Some people love the holidays for everything from the joyful jingles and decorations to the shopping and festivities. But when I was single, the holidays were not so jolly. If you are like me, you probably want to just hibernate until January 2nd. I used to think my life (and happiness) was on hold until Mr. Right came along. What I didn't realize was that my holiday blues held the key to why I didn't have love in my life.
When you feel that familiar unease, think of it as a part of you that believes you deserve more in life and it wants you to have love. This unsettled energy in you wants to be expressed through a romantic relationship. We think the triggers that show up during holiday season are bad, but the stress is actually caused by a battle between the part that wants love and the part of you that resists it.
Many people try to drown their relationship-related sadness with too many drinks at the company holiday party. They numb away that voice inside that says, "I want that too!" when they see a happy couple, or feel left out in a sea of families. Do you ever feel like that? If so, you understand the desire to run and hide and feel sorry for yourself — instead of facing your current reality. The key to finding love is inside the trigger. The idea of having a loving relationship should create excitement and anticipation, not pain. The discomfort is a clue that your desire for love is clouded with a lesser desire to feel good enough, worthy, or secure through another person. Your mind is reflecting back (by the way of emotional triggers) what you can't consciously see about your true beliefs around love.
If you truly believed love was possible and it was only a matter of time, then you wouldn't be emotionally tossed around when your cousin, co-worker or best-friend gets engaged. You would see their results as a reminder that love is also possible for you. You would be filled with joy for them and feel love is closer than ever.
Of course, we are not perfect! Knowing this intellectually is a lot easier than embodying it in your heart as true. In order to transcend your old way of thinking, you can start with using your holiday blues as a transformational tool.
- First step: Identify the feeling. Is it fear, anxiety, anger?
- Second step: Ask yourself truthfully, would meeting someone alleviate this feeling or magnify it?

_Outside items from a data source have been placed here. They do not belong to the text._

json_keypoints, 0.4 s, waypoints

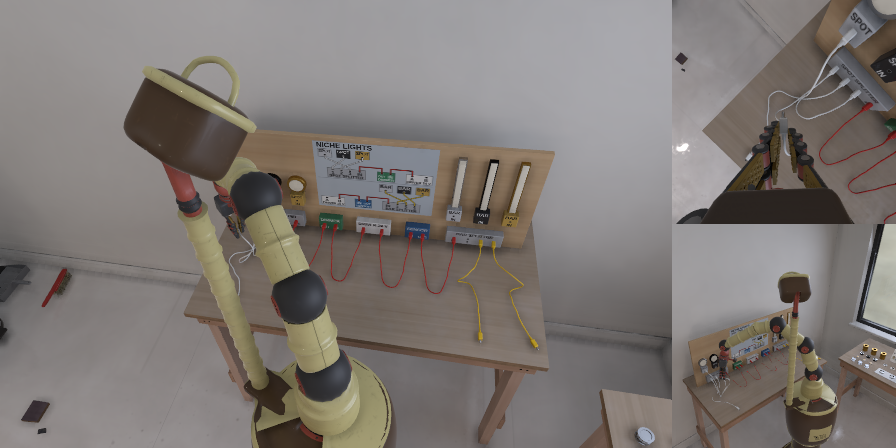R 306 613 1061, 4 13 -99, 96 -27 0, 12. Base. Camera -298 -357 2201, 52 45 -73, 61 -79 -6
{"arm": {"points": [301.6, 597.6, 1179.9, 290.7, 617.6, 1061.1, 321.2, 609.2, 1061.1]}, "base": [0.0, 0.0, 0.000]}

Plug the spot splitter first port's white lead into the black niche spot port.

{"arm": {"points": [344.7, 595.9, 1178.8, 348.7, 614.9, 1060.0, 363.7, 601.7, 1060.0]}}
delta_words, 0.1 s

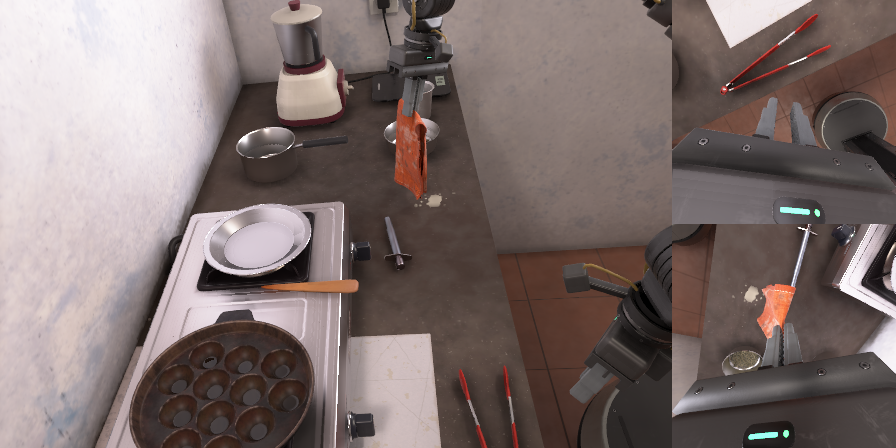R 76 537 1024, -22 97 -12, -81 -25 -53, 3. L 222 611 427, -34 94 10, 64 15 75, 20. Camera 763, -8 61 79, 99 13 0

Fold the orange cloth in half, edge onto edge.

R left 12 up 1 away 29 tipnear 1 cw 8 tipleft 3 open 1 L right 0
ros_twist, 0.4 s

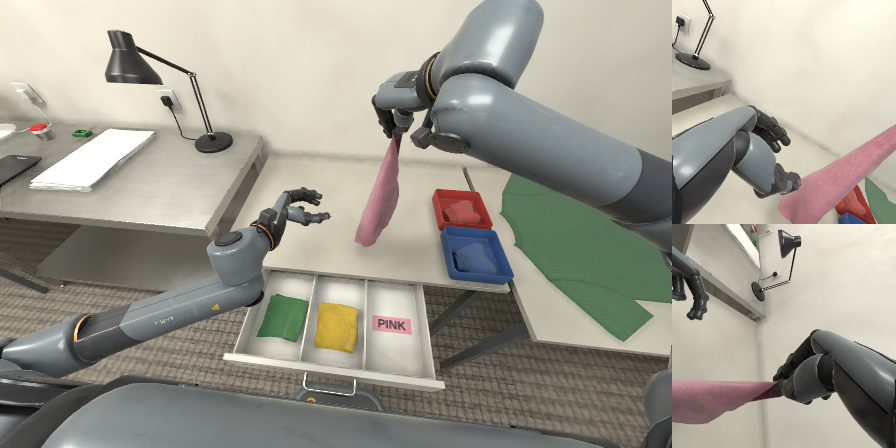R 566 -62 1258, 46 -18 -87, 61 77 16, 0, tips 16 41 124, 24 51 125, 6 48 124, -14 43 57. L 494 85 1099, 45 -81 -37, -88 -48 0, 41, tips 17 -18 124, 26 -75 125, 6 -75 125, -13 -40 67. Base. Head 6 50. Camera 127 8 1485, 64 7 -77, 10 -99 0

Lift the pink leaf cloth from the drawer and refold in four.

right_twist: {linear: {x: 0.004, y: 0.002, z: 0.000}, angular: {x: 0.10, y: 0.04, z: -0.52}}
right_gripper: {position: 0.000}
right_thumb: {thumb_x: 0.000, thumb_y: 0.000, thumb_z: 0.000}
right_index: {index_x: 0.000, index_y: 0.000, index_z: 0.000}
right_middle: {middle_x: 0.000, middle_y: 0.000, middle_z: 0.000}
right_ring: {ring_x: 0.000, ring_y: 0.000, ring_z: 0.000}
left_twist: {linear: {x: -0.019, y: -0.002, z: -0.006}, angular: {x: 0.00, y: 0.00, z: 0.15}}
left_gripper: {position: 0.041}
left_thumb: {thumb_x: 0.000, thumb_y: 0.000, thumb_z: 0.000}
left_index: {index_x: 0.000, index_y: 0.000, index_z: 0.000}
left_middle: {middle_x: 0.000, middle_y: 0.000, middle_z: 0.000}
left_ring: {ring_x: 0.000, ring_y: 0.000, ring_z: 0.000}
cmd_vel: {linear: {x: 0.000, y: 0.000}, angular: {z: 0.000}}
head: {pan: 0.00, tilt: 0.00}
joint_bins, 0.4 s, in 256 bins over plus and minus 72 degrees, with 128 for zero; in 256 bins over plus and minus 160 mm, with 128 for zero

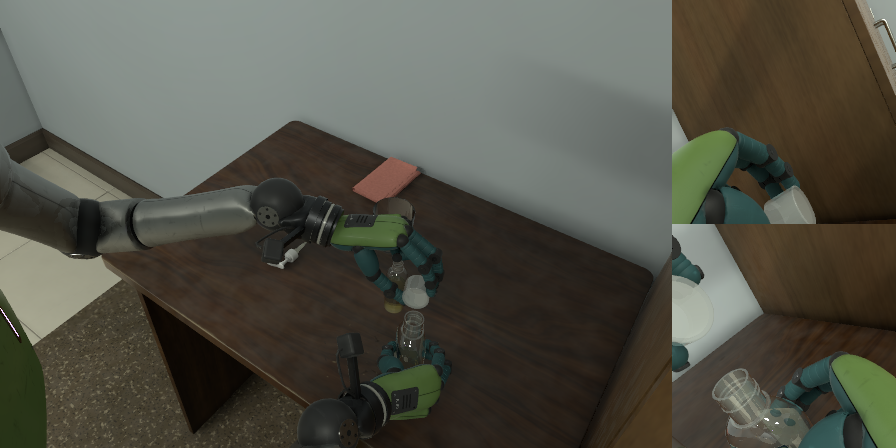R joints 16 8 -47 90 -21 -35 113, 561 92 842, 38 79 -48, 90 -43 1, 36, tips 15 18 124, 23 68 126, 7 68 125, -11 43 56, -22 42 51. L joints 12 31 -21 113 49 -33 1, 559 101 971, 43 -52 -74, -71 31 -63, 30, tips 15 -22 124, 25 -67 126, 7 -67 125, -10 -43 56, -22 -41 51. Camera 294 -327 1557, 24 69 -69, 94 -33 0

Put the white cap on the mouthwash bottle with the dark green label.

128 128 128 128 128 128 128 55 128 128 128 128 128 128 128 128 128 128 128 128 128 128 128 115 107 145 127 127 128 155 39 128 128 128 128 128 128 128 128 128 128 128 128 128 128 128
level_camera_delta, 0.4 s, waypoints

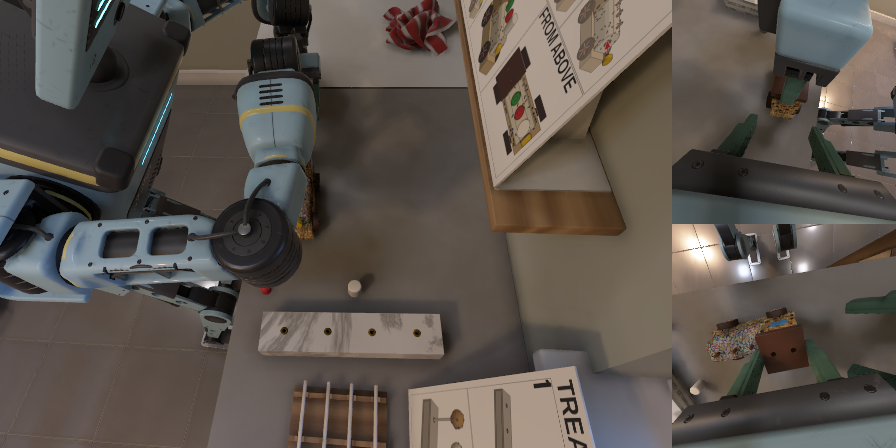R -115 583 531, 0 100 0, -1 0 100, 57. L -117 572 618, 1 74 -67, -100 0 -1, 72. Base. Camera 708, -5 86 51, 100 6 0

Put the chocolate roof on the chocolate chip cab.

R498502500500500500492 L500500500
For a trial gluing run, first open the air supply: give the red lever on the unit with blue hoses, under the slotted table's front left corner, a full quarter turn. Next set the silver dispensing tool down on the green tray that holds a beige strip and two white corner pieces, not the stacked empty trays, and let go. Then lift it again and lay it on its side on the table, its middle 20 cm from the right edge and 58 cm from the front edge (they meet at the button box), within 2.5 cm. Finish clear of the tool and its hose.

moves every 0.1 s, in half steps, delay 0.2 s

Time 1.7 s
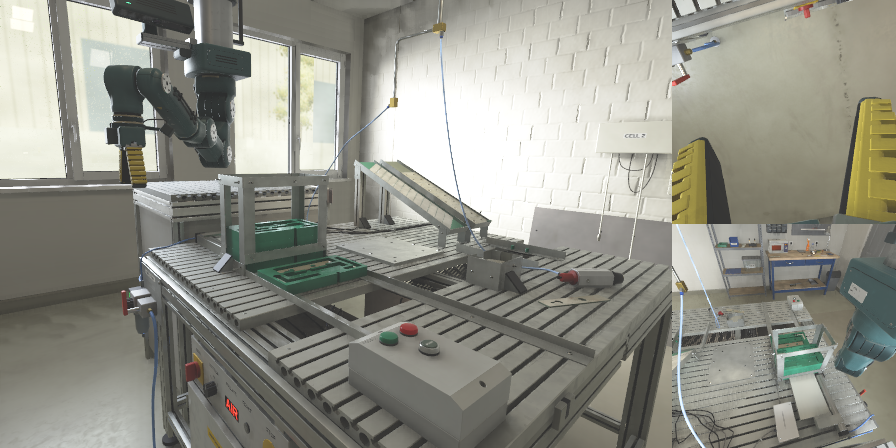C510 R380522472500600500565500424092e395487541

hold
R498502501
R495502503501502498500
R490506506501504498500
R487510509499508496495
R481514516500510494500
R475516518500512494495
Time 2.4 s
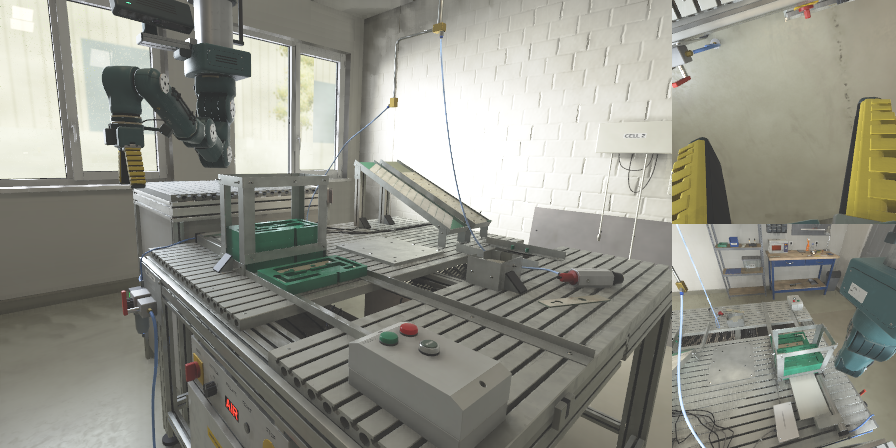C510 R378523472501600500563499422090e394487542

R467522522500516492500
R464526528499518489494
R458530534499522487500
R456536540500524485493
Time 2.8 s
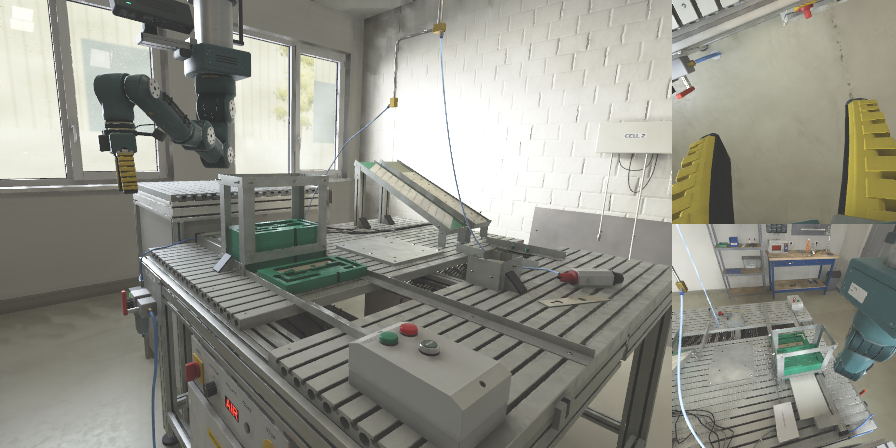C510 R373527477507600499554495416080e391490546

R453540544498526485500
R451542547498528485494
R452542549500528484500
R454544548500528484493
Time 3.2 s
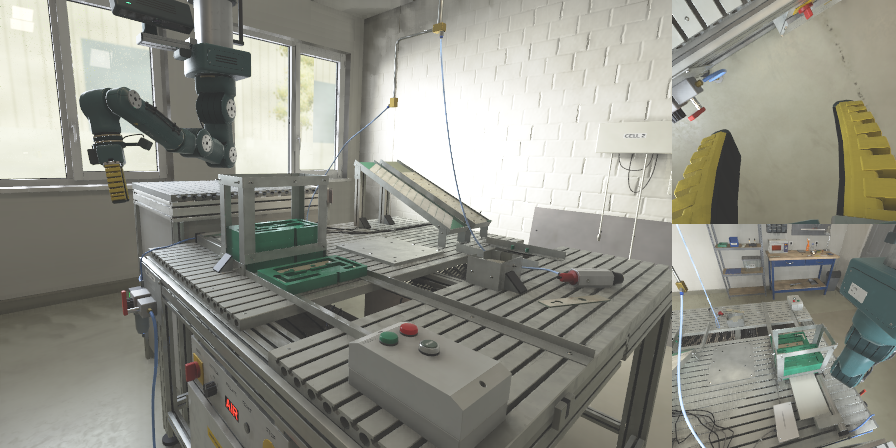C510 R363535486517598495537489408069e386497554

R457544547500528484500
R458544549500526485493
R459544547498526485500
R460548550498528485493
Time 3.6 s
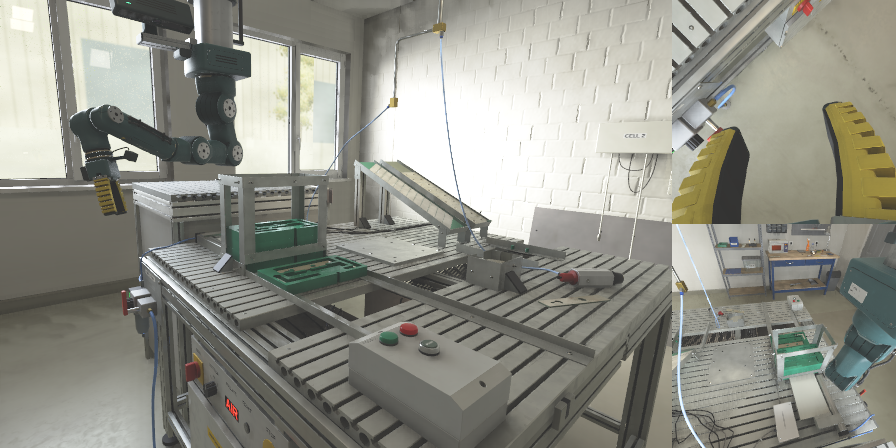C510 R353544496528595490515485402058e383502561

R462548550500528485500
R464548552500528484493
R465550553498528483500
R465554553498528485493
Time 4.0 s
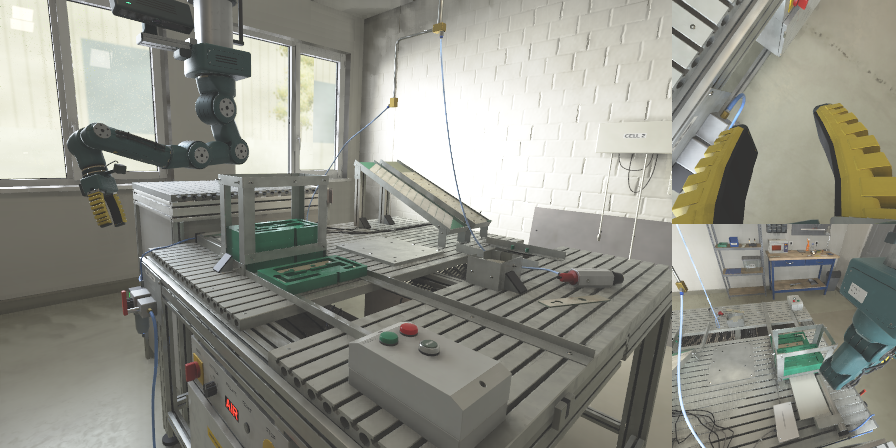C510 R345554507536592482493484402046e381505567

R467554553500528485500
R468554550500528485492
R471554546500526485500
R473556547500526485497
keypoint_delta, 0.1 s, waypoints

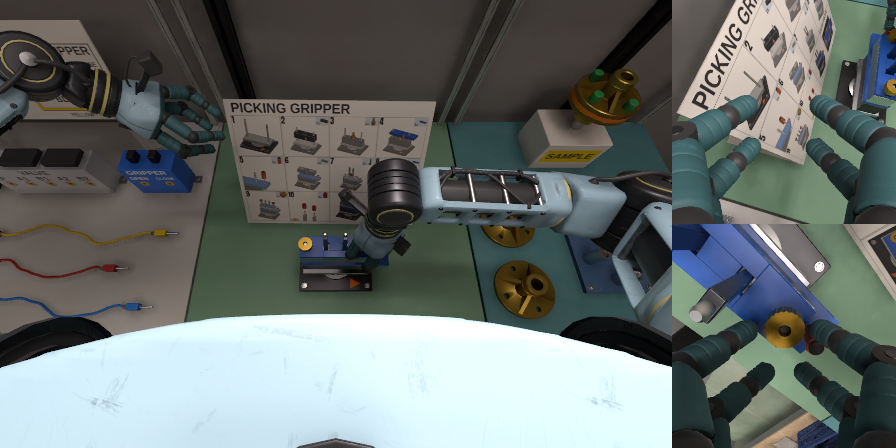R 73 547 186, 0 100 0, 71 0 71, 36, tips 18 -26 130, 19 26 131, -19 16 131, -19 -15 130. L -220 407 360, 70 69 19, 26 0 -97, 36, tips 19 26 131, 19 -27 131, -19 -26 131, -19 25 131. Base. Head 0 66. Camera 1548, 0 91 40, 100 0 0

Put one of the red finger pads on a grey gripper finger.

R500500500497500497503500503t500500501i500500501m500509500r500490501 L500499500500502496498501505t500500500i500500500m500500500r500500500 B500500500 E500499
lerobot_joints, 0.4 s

- Third step: Give the feeling a character name (Scrooge comes to mind).
- Fourth step: Ask your inner scrooge what it really needs to feel better. Keep asking the question until you get to a feeling.
- Fifth Step: Find ways to give yourself this feeling every day so you don't feel dependent on getting it from others.
As you practice this exercise, you will notice that you are not as triggered anymore. You will start to say, "Good for them!" when you see a happy couple or "Yes!" with joyful anticipation. Happy couples are the positive aspects of your shadow. If you don't see people in love, you couldn't possibly have the potential inside of you.
Remember that the energy you put out is reflected back to you. Holding fear, anger, and anxiety will only bring more circumstances that reinforce those feelings. Why not focus on the happiness and joy so you can transform your external reality into circumstances and people who reflect that back? When you realize that the power and choice has always been inside of you as to how to feel and what you create, you tap into the limitless imagination of your spirit or soul. You start creating miracles in your love life.
So go ahead: thank all those gooey, happy couples for reminding you of what is possible — and you will be celebrating the new year with a lasting relationship sooner than you think.